Upon appeal, the Court of Appeals affirmed the factual findings of the lower court, to wit:jgc:chanrobles.com.ph

"We find the findings of the lower court after hearing the parties to be more in consonance to the truth and what actually occurred. We fully agree that the Kombi delivery panel was hit by the cargo truck driven by the driver at the left rear corner when the cargo truck of the driver was overtaking it. Naturally, when one overtakes another vehicle the overtaking vehicle must run faster than the vehicle to be overtaken. The impact caused the Kombi delivery panel upon being hit to swerve to the right at the same time due to the force and suddenness of impact Pleno lost control of his vehicle, as it happened in this case it accelerated towards the parked cargo truck with chairs.

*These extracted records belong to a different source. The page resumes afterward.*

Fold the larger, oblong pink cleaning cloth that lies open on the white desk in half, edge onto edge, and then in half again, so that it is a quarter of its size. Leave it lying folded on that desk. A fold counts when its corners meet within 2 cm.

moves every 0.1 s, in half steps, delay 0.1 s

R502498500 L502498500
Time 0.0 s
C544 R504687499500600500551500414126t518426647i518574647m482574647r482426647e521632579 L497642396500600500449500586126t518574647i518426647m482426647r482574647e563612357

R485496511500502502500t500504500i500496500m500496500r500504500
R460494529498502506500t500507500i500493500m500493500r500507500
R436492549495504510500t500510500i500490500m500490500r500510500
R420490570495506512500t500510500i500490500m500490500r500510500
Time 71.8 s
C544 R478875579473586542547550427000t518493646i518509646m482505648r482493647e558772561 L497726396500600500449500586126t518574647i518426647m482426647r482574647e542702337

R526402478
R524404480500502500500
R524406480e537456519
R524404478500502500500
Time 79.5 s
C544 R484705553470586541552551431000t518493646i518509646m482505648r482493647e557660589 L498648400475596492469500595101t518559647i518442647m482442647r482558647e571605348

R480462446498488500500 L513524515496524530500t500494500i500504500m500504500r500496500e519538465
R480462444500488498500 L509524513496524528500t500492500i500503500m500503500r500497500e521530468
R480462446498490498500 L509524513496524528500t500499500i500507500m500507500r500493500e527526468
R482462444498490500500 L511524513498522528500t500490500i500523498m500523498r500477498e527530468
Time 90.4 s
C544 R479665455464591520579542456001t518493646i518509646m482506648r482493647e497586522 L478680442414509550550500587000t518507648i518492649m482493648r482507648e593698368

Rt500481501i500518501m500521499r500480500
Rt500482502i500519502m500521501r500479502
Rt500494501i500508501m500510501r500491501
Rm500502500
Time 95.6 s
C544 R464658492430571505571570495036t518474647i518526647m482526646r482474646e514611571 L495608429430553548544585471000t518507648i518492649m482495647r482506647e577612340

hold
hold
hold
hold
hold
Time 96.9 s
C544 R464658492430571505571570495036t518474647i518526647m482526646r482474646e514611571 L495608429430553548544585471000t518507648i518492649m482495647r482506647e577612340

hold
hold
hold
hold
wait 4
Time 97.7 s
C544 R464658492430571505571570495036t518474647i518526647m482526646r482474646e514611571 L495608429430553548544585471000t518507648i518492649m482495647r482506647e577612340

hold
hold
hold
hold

"A table re-enactment of the incident convinces us that the claim of the driver that he saw a cargo truck moving out from the curve into the road a moment before the collision is false. It is a fact that the driver appellant was about to overtake the Kombi delivery panel moments before the accident. Therefore, he must have been only about 2 to 5 meters to the left behind the Kombi delivery panel. At this position and distance, it is impossible for the driver to see the cargo truck with chairs he claimed to be moving out of the curve as his vision or view to the right is covered by the Kombi delivery panel which he was about to overtake.

"We likewise refuse to believe the driver’s claim that the Kombi delivery panel swerved to the left towards his (driver’s) lane to avoid the cargo truck with chairs then moving out of the shoulder of the road. Ruben Rivera, driver of the cargo truck with chairs, testified that his truck was parked and was not about to move out of the shoulder. Rivera testified that he was standing in front of his truck. Witness Diego Orca corroborated Ruben Rivera.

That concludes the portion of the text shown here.